Disque : The Vaccines - Pick-Up Full of Pink Carnations

 

Qu’est-ce qui fait qu’on finit par oublier un groupe ou le garde au chaud toute sa vie comme sa petite chose à soi ? Je n’ai pas de réponse convaincante à cette question. En 2011 les Vaccines étaient d’énièmes jeunes premiers du rock anglais : What do you expect from the Vaccines s’écoutait d’une traite comme une petite sucrerie punk-pop et il n’avait pas grand-chose à raconter sur cet album à part que c’était rock et diablement immédiat. "Norgaard" durait 1 minute et 38 secondes et ça suffisait amplement. "She's seventeen, so she's probably not ready, A, M, A, N, D, A", la la la... Ces gars-là savaient y faire.

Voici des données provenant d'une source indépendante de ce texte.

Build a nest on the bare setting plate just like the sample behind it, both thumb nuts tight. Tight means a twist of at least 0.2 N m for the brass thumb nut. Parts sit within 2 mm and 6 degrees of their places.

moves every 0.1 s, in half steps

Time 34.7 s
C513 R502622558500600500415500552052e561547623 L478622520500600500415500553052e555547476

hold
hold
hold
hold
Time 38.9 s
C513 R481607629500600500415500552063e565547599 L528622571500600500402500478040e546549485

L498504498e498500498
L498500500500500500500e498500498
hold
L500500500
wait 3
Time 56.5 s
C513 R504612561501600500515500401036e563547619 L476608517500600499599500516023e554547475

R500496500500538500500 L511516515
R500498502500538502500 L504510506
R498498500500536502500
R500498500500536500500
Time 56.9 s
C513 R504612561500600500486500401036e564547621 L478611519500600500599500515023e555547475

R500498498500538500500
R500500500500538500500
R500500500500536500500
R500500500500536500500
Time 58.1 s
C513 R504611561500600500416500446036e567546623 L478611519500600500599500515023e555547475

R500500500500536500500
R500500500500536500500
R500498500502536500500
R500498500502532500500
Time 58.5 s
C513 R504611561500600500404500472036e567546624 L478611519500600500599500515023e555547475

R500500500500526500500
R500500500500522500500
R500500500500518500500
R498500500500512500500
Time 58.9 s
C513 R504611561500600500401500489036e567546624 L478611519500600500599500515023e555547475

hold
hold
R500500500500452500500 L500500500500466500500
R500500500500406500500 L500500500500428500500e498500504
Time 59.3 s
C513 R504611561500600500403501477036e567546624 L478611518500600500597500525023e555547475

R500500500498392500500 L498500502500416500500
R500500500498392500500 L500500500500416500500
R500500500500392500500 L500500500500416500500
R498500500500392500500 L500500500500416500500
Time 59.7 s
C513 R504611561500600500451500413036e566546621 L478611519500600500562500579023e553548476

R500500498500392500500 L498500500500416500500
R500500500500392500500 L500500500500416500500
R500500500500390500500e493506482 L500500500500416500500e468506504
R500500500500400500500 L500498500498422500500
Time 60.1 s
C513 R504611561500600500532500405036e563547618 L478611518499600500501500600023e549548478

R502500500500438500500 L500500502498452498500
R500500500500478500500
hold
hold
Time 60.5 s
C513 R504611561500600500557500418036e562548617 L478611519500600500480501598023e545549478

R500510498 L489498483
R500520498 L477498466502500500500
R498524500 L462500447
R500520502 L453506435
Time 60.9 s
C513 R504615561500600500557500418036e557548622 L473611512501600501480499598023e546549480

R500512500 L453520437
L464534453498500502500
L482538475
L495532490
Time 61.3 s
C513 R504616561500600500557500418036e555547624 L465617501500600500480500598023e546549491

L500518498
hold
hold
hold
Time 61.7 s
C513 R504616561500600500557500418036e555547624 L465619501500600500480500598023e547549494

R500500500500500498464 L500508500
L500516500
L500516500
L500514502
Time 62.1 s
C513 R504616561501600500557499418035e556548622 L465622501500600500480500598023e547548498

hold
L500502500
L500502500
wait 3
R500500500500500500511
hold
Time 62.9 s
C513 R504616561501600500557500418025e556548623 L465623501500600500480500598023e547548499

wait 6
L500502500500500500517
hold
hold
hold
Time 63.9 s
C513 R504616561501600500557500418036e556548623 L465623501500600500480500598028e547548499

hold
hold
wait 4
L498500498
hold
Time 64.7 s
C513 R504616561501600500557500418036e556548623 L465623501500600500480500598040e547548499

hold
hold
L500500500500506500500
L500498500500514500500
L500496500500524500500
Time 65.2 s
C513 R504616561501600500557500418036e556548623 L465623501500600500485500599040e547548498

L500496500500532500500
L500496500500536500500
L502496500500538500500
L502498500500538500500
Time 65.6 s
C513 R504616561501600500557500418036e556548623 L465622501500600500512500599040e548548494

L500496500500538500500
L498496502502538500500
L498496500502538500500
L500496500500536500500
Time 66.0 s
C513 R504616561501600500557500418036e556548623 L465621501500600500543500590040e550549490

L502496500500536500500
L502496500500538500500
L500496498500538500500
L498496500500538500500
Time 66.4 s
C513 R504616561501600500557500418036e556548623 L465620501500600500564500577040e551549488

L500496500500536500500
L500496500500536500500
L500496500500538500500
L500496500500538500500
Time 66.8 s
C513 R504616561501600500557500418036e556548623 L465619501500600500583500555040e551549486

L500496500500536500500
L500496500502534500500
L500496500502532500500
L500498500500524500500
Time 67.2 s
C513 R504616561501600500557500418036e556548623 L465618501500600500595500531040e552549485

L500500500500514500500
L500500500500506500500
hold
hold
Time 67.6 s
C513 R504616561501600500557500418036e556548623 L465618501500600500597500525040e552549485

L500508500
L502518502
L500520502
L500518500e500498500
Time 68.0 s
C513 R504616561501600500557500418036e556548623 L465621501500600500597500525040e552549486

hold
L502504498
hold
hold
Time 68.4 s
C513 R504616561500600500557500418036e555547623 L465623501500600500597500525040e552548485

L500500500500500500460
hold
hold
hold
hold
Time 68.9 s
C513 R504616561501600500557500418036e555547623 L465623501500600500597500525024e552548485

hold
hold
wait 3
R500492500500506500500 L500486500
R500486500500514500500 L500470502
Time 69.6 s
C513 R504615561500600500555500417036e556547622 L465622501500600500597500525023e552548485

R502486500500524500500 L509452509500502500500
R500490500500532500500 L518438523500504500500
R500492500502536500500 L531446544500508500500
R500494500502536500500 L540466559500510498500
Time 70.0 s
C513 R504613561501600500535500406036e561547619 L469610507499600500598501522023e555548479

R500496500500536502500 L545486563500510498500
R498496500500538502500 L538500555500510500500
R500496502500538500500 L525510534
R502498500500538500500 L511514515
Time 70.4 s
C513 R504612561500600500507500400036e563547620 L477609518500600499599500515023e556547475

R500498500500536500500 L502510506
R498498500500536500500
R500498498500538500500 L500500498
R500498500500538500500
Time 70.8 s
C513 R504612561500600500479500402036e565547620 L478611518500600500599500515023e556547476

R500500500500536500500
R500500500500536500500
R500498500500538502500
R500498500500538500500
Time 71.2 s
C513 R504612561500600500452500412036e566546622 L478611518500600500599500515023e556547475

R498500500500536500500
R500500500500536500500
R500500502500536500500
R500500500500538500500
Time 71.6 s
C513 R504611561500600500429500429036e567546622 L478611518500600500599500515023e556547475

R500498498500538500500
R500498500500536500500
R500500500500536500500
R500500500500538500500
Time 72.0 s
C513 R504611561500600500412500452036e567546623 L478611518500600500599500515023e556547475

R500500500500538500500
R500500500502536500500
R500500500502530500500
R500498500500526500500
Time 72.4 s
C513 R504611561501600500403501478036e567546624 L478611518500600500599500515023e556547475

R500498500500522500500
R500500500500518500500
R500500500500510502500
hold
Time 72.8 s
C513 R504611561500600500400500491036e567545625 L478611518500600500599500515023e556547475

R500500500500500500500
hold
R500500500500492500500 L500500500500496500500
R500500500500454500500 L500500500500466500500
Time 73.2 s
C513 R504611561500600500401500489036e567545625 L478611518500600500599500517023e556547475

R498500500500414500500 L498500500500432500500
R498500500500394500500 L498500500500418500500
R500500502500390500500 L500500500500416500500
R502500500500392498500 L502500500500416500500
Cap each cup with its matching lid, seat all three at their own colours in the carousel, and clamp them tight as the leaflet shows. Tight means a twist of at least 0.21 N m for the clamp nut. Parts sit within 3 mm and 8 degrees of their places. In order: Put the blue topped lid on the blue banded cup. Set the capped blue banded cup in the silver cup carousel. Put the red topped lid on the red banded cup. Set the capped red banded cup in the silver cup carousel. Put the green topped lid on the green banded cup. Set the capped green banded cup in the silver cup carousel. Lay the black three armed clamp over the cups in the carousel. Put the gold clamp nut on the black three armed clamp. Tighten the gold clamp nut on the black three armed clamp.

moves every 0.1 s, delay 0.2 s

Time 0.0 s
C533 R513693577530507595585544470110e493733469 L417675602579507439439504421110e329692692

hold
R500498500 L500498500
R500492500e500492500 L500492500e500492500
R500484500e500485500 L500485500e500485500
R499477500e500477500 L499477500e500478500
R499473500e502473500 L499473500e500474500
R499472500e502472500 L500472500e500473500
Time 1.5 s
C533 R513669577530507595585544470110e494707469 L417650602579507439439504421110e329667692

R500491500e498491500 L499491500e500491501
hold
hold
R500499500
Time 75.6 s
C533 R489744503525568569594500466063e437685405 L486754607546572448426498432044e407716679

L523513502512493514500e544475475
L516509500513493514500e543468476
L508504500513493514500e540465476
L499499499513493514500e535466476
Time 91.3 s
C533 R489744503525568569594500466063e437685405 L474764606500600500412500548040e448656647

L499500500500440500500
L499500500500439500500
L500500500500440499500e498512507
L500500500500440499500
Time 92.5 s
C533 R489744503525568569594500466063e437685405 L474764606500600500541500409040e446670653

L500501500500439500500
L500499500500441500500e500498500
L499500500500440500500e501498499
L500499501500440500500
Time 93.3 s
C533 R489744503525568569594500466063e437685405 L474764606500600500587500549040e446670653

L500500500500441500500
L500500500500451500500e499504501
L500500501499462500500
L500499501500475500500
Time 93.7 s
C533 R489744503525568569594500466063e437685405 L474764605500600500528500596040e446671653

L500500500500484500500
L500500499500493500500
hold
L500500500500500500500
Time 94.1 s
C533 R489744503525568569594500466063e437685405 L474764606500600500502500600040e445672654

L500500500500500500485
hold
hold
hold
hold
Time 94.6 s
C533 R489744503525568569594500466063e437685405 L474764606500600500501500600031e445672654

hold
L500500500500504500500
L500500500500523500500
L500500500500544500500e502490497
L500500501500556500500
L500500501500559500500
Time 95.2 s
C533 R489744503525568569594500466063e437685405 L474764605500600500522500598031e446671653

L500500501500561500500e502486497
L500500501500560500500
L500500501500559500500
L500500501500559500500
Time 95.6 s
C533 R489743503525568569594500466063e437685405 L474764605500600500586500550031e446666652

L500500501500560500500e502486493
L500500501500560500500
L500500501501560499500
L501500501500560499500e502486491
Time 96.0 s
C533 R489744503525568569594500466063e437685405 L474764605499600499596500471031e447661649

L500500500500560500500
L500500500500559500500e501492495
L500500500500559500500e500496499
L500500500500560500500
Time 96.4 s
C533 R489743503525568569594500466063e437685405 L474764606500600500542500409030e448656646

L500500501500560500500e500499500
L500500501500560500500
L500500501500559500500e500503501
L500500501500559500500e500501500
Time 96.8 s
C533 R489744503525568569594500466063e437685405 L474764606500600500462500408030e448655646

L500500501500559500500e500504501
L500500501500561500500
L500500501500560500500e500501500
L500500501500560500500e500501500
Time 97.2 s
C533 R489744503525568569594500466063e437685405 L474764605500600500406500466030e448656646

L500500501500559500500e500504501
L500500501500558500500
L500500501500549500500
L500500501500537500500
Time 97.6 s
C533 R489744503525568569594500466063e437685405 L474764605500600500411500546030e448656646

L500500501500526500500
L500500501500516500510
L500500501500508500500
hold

Et puis quoi ? Le processus de délitement classique des jeunes premiers : un second album avec toujours un peu de niaque mais sans le mérite de l’originalité, forcément… Il n'y a jamais de second premier. Et un troisième, un quatrième, et cetera. Quelques tubes nonobstant. "I Always Knew" (2012) était encore apte à électriser les foules pop-rock, un peu gueulard et pourtant émotif comme toutes les bonnes chansons des quatre beaux gosses londoniens, "Handsome" (2015) aussi. Quasiment pas écouté leur quatrième LP en revanche (2018), et franchement pas compris le sens du cinquième (2021). Plus de doute possible : les Vaccins étaient devenus des ringards.

Un groupe sans idées. Sans aspérités. Pas d’influence psyché, shoegaze, new wave, post-punk ou je ne sais quoi chez ces gars-là… Pas d’évolution, pas de mouvement. Sinon vers le bas. Une machine à produire des petits hits rock BCBG version vaguement canaille pour meubler séries Netflix et publicités pour blue jeans. Une IA ferait ça très bien. C’est déjà sans doute le cas.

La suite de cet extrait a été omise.